No clinically significant interactions are observed when letrozole is used concomitantly with cimetidine and warfarin.
Clinical experience regarding the use of letrozole in combination with other anticancer drugs is currently not available.
According to in vitro studies, letrozole inhibits the activity of the cytochrome P450 isoenzymes CYP2A6 and CYP2C19 (the latter moderately). In deciding the clinical relevance of these data, it should be taken into account that the CYP2A6 isoenzyme does not play an important role in drug metabolism. In in vitro experiments, letrozole at concentrations 100-fold higher than equilibrium plasma concentrations was shown to have no ability to significantly inhibit the metabolism of diazepam (a substrate of the CYP2C19 isoenzyme). Therefore, clinically relevant interactions with the CYP2C19 isoenzyme are unlikely. Nevertheless, caution should be exercised when co-administering letrozole with drugs that are mainly metabolised by the above isoenzymes and have a narrow therapeutic index.
Dosage of letrozole
- Intravenously, independent of meals.
- Adults: the recommended dose of letrozole is 2.5 mg once daily, daily, long-term (for 5 years or until relapse).

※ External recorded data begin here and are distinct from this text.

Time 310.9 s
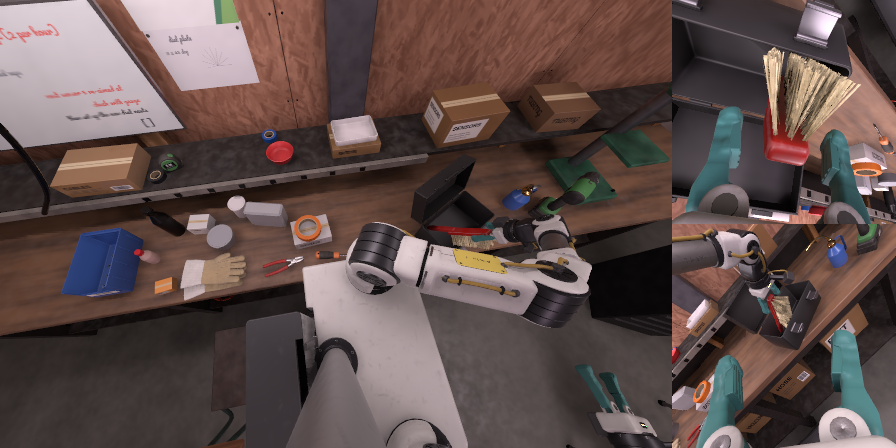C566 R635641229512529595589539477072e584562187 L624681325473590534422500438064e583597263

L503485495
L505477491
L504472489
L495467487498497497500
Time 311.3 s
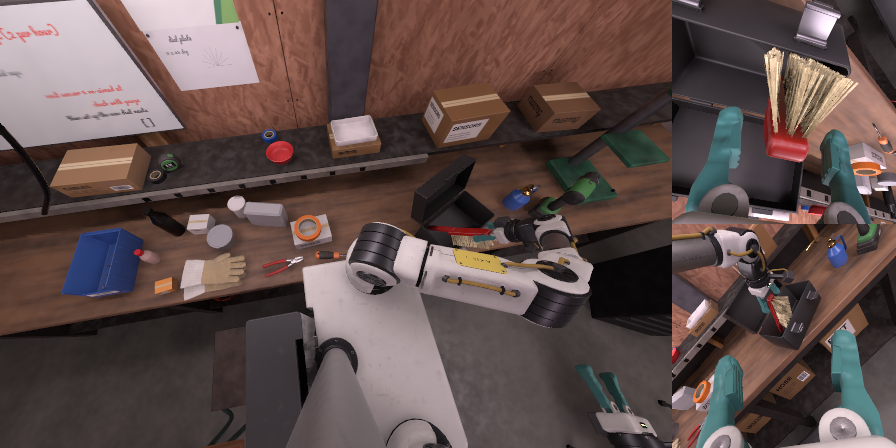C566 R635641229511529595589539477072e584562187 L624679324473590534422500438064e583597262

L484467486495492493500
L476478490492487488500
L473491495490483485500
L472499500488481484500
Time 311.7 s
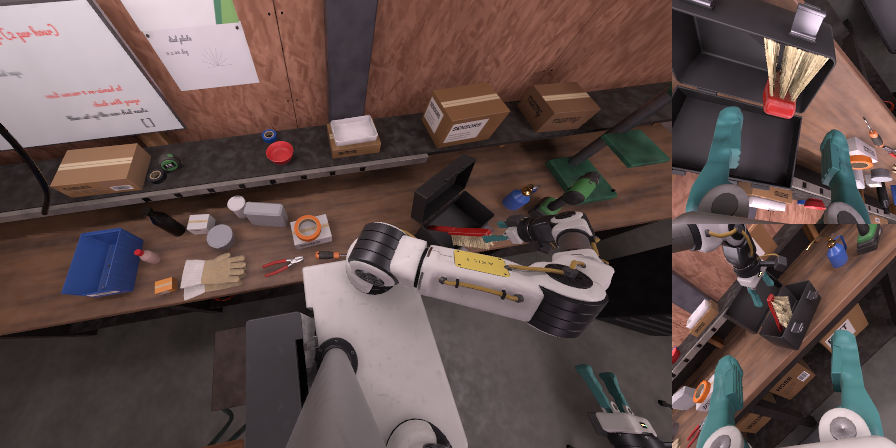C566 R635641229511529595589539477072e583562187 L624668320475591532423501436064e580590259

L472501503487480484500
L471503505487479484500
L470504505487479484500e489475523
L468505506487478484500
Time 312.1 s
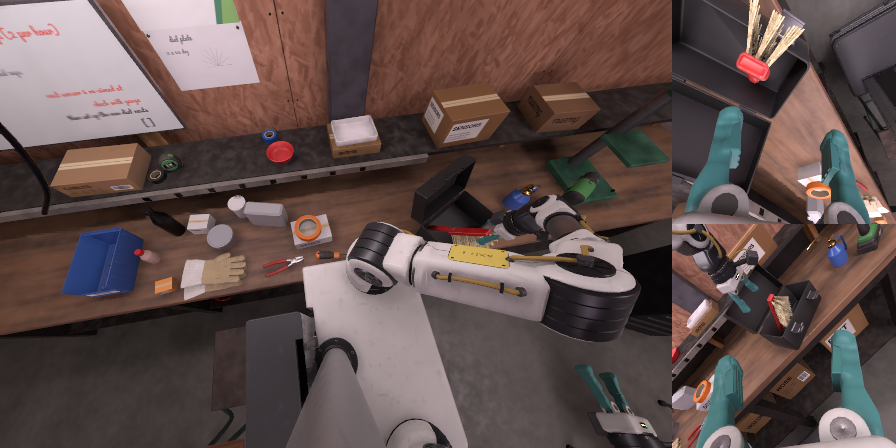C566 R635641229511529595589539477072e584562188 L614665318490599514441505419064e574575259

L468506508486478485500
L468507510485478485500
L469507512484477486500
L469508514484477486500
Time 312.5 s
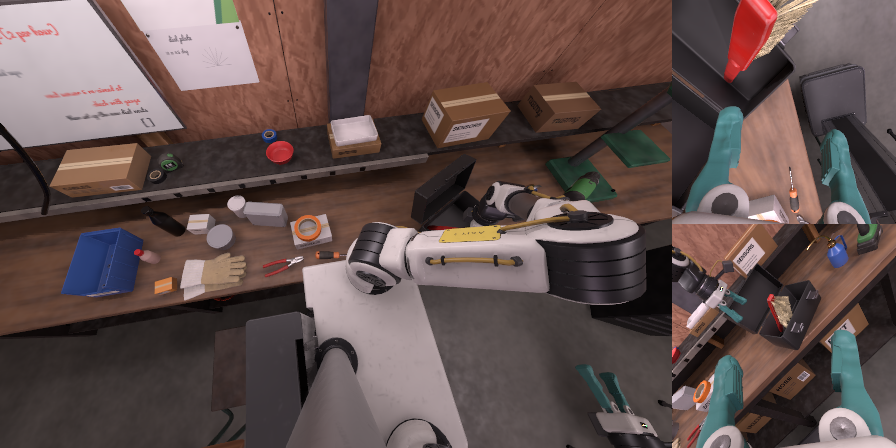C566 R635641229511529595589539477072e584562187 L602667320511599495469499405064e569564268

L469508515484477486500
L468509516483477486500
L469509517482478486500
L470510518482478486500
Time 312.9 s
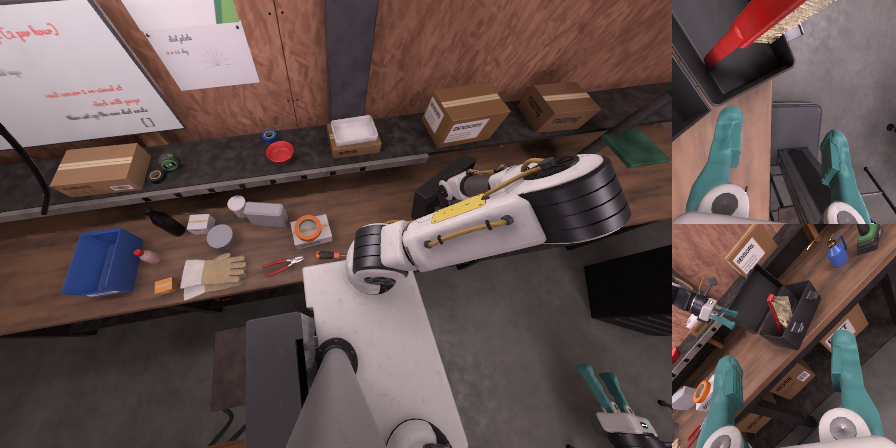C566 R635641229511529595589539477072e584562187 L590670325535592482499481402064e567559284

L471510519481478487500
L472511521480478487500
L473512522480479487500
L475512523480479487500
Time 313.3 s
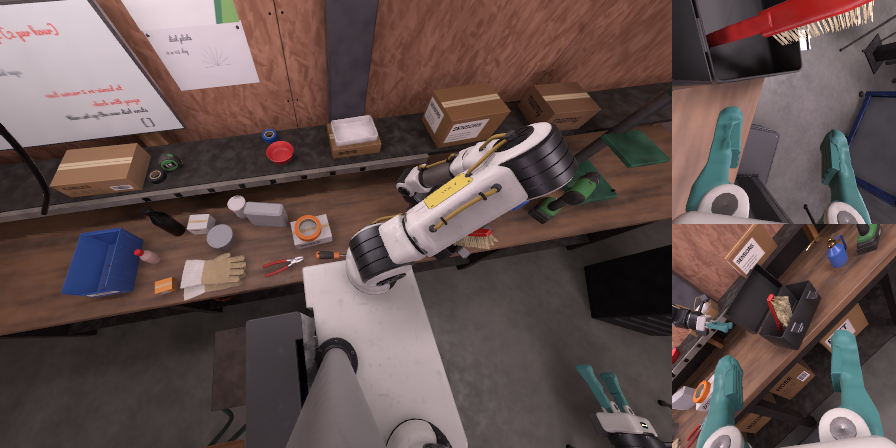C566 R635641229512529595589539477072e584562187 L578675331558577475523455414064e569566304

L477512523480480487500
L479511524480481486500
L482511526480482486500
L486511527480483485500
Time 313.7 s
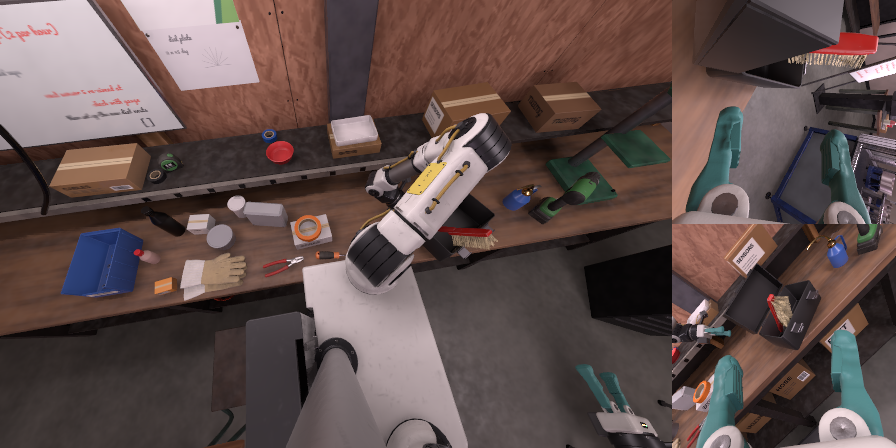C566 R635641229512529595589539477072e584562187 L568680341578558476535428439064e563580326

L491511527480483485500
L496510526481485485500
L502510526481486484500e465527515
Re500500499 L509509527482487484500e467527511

- As extended adjuvant therapy, treatment should be continued for 4 years (not more than 5 years).
- Letrozole should be discontinued if there are signs of disease progression.
- In patients with end-stage disease or metastatic cancer, treatment with letrozole should be continued as long as tumour progression is established.
- No dose adjustment of letrozole is required in elderly patients.
- Patients with hepatic and/or renal impairment: no dose adjustment is required for hepatic or renal impairment (creatinine clearance ≥10 ml/min). However, in cases of severe hepatic impairment (Child-Pugh class C), patients should be under constant observation.